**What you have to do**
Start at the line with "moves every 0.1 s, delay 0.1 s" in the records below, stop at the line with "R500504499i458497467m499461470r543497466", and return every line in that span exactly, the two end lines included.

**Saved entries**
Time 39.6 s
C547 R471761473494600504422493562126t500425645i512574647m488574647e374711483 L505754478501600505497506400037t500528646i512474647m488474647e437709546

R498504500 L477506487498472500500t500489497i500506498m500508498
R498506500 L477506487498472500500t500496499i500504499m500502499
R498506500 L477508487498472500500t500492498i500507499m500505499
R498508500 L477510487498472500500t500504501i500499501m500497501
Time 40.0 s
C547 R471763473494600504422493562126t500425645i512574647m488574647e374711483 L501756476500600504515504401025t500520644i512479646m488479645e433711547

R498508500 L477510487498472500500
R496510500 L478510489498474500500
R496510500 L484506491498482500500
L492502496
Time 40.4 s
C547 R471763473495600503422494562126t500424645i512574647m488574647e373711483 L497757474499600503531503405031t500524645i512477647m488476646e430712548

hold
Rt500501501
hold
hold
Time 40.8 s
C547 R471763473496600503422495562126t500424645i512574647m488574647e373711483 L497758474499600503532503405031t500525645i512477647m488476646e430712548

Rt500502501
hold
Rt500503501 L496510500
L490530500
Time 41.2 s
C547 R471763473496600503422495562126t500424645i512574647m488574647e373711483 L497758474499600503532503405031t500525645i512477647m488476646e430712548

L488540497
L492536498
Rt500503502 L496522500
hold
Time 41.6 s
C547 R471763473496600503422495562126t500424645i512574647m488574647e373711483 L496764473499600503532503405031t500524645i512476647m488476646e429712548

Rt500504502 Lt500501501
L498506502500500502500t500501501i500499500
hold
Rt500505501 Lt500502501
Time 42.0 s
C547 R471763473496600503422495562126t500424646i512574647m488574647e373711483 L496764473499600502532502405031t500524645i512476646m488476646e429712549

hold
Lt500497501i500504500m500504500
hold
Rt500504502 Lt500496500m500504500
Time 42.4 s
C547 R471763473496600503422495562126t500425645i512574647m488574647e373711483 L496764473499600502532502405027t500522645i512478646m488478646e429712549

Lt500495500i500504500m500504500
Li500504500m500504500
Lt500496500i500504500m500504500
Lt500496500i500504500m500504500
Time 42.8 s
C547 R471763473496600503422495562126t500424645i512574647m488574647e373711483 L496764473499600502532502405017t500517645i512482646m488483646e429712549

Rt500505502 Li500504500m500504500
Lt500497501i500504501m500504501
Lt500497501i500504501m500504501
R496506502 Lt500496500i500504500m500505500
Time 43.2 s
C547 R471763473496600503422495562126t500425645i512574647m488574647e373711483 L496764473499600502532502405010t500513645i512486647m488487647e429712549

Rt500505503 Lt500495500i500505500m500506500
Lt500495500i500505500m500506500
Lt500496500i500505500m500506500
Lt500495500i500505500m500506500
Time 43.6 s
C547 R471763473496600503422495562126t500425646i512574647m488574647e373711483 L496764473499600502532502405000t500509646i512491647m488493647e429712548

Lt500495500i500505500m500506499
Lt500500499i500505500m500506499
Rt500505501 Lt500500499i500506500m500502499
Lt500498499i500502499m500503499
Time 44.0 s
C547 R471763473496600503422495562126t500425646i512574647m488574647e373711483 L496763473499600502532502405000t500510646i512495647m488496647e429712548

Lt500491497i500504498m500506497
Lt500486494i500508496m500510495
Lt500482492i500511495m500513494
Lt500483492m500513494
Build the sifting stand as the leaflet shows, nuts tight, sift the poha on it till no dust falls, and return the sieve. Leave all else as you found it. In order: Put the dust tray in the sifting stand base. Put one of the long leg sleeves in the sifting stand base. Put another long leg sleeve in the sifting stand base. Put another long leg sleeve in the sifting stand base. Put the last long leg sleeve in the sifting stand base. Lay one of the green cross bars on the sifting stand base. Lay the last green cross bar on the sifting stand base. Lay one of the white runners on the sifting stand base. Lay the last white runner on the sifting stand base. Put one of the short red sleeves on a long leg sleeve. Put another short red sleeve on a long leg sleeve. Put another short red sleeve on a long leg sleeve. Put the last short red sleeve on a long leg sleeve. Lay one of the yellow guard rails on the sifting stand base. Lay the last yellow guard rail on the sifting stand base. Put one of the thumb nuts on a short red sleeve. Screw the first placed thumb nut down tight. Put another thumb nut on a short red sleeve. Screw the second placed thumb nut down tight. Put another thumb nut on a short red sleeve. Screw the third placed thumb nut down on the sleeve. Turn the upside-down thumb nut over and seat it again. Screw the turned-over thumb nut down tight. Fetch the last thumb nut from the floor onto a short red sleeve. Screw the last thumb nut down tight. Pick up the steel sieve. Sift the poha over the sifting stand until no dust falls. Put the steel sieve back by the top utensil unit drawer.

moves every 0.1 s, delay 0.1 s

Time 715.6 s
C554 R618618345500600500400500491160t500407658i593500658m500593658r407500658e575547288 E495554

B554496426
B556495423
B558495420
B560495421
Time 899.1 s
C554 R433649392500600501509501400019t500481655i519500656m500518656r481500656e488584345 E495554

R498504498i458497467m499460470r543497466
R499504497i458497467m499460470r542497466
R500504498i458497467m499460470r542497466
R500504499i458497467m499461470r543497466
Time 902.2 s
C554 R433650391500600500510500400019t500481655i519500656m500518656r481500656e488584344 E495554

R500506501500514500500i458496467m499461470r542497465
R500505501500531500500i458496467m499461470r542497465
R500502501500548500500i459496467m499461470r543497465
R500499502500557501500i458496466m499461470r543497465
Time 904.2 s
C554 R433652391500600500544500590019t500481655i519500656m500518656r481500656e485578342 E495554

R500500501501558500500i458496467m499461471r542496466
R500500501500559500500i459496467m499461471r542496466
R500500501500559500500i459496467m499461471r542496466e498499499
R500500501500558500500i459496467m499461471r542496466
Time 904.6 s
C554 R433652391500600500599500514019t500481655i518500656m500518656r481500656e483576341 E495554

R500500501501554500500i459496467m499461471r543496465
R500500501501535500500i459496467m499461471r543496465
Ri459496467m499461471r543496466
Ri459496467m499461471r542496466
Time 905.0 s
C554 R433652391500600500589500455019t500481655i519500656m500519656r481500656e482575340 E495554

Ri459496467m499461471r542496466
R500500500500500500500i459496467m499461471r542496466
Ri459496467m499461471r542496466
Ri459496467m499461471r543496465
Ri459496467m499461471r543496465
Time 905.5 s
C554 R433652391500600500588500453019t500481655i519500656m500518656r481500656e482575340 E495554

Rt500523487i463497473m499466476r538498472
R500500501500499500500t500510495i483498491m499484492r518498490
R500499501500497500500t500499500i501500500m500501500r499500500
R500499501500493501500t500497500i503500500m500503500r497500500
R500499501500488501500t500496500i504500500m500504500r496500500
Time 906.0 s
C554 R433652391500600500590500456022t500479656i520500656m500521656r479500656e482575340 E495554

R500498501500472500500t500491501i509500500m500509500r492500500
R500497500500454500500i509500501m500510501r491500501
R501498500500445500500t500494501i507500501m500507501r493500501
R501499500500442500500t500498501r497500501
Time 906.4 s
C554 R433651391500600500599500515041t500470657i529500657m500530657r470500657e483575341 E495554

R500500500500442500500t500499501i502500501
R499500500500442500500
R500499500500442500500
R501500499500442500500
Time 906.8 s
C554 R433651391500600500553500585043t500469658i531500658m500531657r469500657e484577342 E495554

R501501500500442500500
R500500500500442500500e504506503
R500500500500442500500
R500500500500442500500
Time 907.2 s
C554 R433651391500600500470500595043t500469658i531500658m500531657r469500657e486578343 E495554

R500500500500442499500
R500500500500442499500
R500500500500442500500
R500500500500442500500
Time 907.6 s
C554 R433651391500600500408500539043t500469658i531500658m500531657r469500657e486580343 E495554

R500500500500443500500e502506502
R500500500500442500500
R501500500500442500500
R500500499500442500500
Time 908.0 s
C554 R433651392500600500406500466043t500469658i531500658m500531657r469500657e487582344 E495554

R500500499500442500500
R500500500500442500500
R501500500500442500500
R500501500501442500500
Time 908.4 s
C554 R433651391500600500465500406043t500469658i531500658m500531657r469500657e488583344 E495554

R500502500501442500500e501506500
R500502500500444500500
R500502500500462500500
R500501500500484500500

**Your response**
moves every 0.1 s, delay 0.1 s

Time 715.6 s
C554 R618618345500600500400500491160t500407658i593500658m500593658r407500658e575547288 E495554

B554496426
B556495423
B558495420
B560495421
Time 899.1 s
C554 R433649392500600501509501400019t500481655i519500656m500518656r481500656e488584345 E495554

R498504498i458497467m499460470r543497466
R499504497i458497467m499460470r542497466
R500504498i458497467m499460470r542497466
R500504499i458497467m499461470r543497466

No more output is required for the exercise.